Alarms And Perversions - Thurber Redeux
June 14th, 2009by David Breithaupt
COLUMBUS, OH-
It began innocently enough, a summer day, a quiet cemetery, a three-piece box of KFC (dark meat, original recipe) and then the clothes started coming off. Suddenly, faster than a mourning dove could coo, our sweaty limbs were entangled like human pretzels atop a cool marble slab. Six feet below was James Thurber slumbering in literary eternity. The rest of the world ceased to be.
Sure, we had acorns in our ass and ants in our armpits but Thurber was our aphrodisiac. How could we have any other reaction than conjugal bliss? After all, this was the man who invented Walter Mitty, the secret alter-ego of us all, the guy who drew funny dogs and most importantly, wrote (with E. B. White) Is Sex Necessary? (we decided it was).
My girlfriend and I finished our ritual and relaxed to survey our kingdom. We had no audience save the whispering Tulip Poplar above his grave. There was no reaction from his nearby parents, Charles and Mary, nor did we provoke a reaction from his brother, Robert. Ours was a solitary body theater, an homage offered to our hometown deity, the New Yorker God of Humor himself, Mr. James Thurber.

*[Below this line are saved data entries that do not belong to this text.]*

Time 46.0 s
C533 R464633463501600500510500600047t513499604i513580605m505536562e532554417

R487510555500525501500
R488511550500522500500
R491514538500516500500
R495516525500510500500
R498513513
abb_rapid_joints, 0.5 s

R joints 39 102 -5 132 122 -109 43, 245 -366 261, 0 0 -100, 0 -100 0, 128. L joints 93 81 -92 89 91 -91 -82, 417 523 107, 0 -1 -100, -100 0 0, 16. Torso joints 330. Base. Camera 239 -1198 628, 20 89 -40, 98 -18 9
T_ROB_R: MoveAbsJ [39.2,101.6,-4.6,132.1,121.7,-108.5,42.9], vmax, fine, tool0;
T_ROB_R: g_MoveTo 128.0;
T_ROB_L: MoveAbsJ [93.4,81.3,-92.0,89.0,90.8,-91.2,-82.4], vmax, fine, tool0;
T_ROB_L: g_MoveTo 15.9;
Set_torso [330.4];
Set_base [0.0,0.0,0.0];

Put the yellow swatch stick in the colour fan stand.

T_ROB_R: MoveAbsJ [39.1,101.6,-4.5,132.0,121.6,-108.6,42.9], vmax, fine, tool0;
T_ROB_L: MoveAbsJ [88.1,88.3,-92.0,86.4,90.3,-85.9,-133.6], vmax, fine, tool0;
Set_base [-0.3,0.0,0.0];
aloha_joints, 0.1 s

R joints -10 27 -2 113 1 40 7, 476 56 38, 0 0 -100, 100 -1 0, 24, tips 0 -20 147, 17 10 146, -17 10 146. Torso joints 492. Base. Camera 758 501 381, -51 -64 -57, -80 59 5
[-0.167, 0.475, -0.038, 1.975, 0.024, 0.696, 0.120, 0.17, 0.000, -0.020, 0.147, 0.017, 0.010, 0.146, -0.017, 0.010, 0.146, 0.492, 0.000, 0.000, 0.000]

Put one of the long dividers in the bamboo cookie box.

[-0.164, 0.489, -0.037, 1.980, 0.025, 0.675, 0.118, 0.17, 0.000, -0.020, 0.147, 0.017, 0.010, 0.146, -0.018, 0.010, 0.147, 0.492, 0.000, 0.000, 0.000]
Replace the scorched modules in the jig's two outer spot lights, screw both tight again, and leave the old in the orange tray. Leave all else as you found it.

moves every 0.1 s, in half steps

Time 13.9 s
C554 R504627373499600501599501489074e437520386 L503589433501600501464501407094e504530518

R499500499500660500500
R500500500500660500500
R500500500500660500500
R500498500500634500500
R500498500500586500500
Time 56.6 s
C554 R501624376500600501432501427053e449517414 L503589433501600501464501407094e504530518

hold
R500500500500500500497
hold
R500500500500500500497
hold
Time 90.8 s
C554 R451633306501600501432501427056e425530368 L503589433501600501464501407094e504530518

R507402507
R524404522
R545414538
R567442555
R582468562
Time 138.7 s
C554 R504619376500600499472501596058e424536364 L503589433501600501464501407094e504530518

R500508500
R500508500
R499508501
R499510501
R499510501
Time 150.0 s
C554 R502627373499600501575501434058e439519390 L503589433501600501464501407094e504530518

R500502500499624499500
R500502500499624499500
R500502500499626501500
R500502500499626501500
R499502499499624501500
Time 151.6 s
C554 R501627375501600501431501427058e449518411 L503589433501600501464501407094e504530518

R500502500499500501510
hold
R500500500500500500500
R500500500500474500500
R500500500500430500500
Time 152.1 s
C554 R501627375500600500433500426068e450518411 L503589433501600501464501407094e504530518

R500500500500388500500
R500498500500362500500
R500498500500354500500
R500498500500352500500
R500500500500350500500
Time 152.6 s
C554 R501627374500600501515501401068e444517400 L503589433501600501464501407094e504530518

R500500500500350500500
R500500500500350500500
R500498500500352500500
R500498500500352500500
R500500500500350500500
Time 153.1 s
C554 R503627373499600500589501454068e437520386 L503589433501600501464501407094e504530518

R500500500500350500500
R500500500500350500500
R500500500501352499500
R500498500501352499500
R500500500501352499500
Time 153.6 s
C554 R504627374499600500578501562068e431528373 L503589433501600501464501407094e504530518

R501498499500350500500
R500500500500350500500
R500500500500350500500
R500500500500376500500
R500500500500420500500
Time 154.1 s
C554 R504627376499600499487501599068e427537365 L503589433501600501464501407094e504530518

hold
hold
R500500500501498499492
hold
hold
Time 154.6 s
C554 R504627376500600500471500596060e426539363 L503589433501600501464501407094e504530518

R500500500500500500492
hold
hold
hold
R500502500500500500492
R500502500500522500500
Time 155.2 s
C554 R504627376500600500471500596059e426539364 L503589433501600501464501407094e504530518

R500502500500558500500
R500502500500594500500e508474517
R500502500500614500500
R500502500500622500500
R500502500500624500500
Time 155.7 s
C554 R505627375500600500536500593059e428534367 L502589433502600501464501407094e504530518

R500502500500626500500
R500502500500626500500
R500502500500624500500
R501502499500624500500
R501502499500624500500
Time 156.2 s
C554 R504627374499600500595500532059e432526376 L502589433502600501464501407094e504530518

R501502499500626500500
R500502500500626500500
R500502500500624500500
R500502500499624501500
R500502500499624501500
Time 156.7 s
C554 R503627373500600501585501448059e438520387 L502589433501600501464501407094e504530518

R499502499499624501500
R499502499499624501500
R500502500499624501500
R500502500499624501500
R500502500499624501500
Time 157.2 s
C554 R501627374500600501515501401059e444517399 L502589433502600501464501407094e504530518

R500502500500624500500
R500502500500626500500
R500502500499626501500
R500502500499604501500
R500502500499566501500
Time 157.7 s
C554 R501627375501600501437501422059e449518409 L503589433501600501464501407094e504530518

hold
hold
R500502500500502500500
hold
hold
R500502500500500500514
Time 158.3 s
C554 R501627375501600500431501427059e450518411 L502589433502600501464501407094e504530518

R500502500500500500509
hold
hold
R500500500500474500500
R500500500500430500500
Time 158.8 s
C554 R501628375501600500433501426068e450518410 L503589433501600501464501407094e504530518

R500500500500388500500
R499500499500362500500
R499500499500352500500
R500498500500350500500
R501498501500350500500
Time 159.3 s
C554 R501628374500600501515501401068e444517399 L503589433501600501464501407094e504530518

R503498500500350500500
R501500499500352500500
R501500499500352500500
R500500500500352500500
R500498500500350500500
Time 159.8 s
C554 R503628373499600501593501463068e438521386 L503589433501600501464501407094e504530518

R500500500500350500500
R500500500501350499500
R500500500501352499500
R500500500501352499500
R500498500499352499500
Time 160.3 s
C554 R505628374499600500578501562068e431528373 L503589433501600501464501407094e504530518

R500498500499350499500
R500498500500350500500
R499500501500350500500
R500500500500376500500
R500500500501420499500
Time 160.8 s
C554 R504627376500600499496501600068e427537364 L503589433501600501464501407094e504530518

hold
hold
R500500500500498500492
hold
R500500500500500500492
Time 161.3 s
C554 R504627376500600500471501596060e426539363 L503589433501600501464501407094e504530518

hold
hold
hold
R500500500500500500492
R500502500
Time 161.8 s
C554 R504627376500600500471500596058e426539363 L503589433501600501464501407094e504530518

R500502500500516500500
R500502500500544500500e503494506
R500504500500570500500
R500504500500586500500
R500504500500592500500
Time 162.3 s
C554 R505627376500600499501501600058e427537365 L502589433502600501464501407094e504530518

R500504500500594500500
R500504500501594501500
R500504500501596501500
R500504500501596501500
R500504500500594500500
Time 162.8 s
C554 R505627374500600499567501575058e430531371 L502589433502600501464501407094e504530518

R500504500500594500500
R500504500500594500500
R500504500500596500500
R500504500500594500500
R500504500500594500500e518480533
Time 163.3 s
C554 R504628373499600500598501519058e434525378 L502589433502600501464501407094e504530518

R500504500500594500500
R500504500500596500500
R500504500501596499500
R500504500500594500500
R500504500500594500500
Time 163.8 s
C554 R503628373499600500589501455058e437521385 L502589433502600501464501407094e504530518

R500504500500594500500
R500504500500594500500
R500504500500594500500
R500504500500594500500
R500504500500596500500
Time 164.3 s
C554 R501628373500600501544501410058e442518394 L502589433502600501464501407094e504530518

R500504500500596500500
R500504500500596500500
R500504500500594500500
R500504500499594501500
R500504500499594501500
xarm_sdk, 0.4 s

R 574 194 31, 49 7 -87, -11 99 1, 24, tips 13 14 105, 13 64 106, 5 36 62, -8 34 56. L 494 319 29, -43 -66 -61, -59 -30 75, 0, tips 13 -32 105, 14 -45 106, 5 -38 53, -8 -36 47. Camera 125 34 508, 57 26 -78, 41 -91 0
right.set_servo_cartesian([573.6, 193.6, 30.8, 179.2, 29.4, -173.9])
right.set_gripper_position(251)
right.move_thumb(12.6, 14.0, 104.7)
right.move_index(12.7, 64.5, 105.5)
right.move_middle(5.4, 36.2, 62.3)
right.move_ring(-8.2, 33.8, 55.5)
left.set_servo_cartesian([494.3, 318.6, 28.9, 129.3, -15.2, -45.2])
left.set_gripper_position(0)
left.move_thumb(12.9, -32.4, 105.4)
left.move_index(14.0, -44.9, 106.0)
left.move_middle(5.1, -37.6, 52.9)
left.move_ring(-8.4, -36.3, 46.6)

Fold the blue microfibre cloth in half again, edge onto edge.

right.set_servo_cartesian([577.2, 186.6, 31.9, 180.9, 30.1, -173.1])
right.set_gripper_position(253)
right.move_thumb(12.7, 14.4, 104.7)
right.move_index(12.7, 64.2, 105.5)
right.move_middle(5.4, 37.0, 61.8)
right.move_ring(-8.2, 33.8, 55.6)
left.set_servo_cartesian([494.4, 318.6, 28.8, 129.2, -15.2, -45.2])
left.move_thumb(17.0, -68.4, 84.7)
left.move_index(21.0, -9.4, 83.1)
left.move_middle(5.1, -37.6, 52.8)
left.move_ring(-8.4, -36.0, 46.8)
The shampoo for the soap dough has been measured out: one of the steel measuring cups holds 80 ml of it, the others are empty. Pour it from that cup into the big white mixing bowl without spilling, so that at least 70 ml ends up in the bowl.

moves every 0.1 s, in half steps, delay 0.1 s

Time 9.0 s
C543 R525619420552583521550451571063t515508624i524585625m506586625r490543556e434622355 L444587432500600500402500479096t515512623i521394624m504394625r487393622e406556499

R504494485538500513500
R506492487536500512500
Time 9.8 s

I reached for my mashed potatoes and gravy. My girlfriend nibbled her biscuit and honey. Ants were already claiming our leftover chicken bones while we pondered the gravity of our situation. There was a wet spot above where Thurber’s chest would be.
“Sorry James,” I said while discretely covering our stain of love with some twigs and leaves.
“Do you think he minded?” my girlfriend asked.
“I doubt it,” I said. “Thurber was a worldly man, I’m sure he enjoyed it. He was a big fan of the theater in New York.”
Still, I wasn’t sure. I never met the man. I was only three when he died.
Beyond the cluster of dead Thurbers were the Fishers, grandparents on his mother’s side. I remembered a story Thurber once wrote of one of his relatives, who, as he lay on his death bed, was offered a teaspoon of lamp oil by a homeopathic doctor who was convinced his remedy was a cure-all. The relative refused. “I’d rather die like a man than live like a lamp,” he uttered before expiring. I have always tried to live by those words.
We put on our clothes and not a moment too soon. Another Thurber pilgrim, a young father and his five-year old daughter, suddenly appeared. The dad had a camera.
“Looking for Thurber?” I asked. He nodded. We brushed our trash away and let him snap a shot. I offered him some coleslaw but he politely refused. I began to suspect that Thurber was seldom lonely. That took some of the burden off of us.
We often peruse the offerings others have left at Thurber’s grave. Candles, loose change, an occasional candy bar, and now we left our own. This grave was certainly no Mecca on par with the likes of, say, Jim Morrison’s grave in Père Lachaise, but it was the best we had in Columbus—unless you liked football, in which case it was Woody Hayes’ grave.
“Don’t count your boobies before they hatch,” I said as a parting gesture, using one of my favorite Thurber maxims. We left a packet of honey on his headstone as a gift.
I drove us home with chicken grease on my fingers and twigs in my ass. We had the kind of bliss that comes only from such intimate literary unions. The next time you are in Columbus you should try it. Just look for Lot 50 in Greenlawn Cemetery. You’ll be glad you did. James will be waiting.
Tags: Literary cemeteries






















They… they wash the headstones regularly, right?
Nature takes care of it, washes the bird poop and…every thing else, right off!
You rascal.
I’m doing the same exact thing, except white meat, at the tomb of Redd Foxx.
Redd Foxx would like it for sure. Good work.
Sorry, I meant Red Foley.
We’re in Nashville.
“We had the kind of bliss that comes only from such intimate literary unions.” You playful little weasels.
exactly the place for greasy chicken fingers, i’d say.